The First Party authorizes the Second Party to place its sign-board as a “Distribution Partner” for the Permitted Units of the Projects referred to herein during the term of this Agreement. Upon expiry or earlier termination of this Agreement, the Second Party and/or its Appointees shall immediately cease to use such signboards or other material that may indicate their association with the First Party.
The Second Party is strictly prohibited for issuing or publishing any statements in print or audio-visual media or through any other mode relating to the said Projects either in its own name or on behalf of the First Party without the express prior written consent of the First Party. The Second Party shall not use or cause to be used, any material or information whether oral or written, other than what is specifically provided by the First Party in the application form or official documentation or publications of the First Party for the said Projects.
The Second Party shall submit account payee Cheques/Demand Drafts/Pay Orders payable at par at such place and in such manner as directed by the First Party, from its customers against the facilitated bookings of the said Projects and submit such instruments to the First Party within the prescribed time and obtain appropriate receipt from the First Party. The Second Party is strictly barred from collecting or receiving cash against booking(s)/installment or from issuing receipts/acknowledgements to the customers in its own name.
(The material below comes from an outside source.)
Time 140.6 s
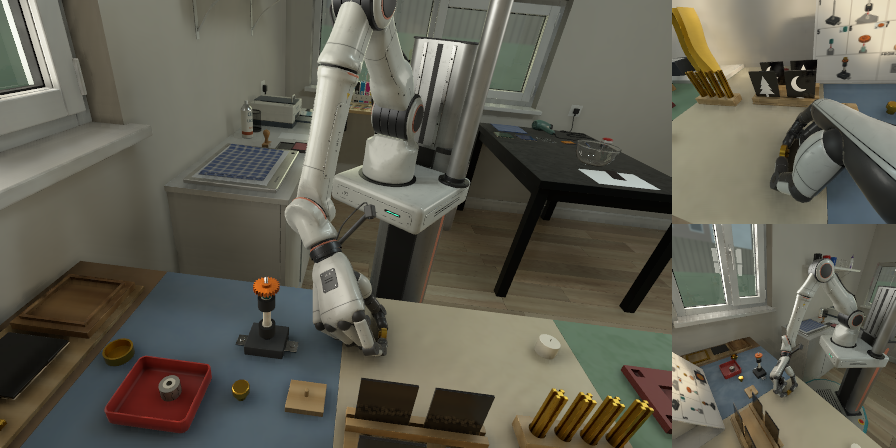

Both parties hereby indemnify and undertake to keep its assignees, nominees and its officers/employees fully saved indemnified and harmless from and against all consequences actions, claims, loss (save and except business losses), liability, suits or proceedings arising on account of any breach or violation by either Party, its Appointees, associates, representatives, employees, etc., of the terms and conditions of this Agreement or any regulations or law for the time being in force or in the event that any of its representations or warranties being found to be untrue at any point of time or on account of the breach of any of its obligations hereunder. Either Party hereby accepts, acknowledges and understands that this indemnity would cover all acts of commission and omission on the part of the personnel, representatives and/or any other person claiming under either Party and the above obligations contained in this Clause shall survive the termination or closure of this Agreement.
That in the event the Second Party appoints any employees, agents, sub-agents or sub-brokers all such appointments shall be entirely at the risk and cost by the Second Party and the First Party shall not be responsible or liable to make any payment to such parties.
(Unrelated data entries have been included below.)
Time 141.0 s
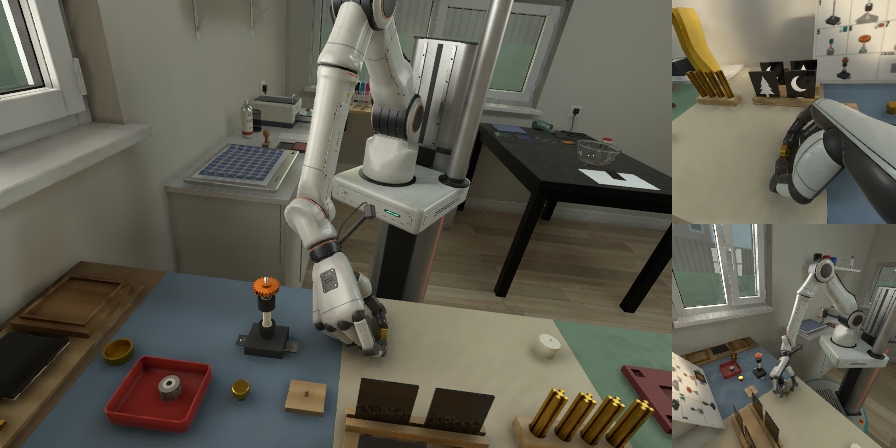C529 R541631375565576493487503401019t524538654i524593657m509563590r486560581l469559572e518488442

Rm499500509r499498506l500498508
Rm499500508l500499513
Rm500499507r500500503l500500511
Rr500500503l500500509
In the event of any dispute or difference between the Parties, with regard to interpretation of the terms of this Agreement, or performance of the respective obligations or any other issue arising between the parties out of this Agreement, the same shall be referred to and resolved through arbitration. The Parties shall appoint a sole arbitrator with mutual consent and in case therein no agreement on the name of arbitrator, then either Party can have the sole arbitrator appointed under the provisions of the Arbitration and Conciliation Act, 1996. Such arbitration proceedings shall be held in Mumbai/Bangalore/Chennai and all proceedings, whether the same pertain to any Award or interim order of the arbitrator or under this Agreement, the Courts in India/Mumbai/Bangalore/Chennai shall have exclusive jurisdiction.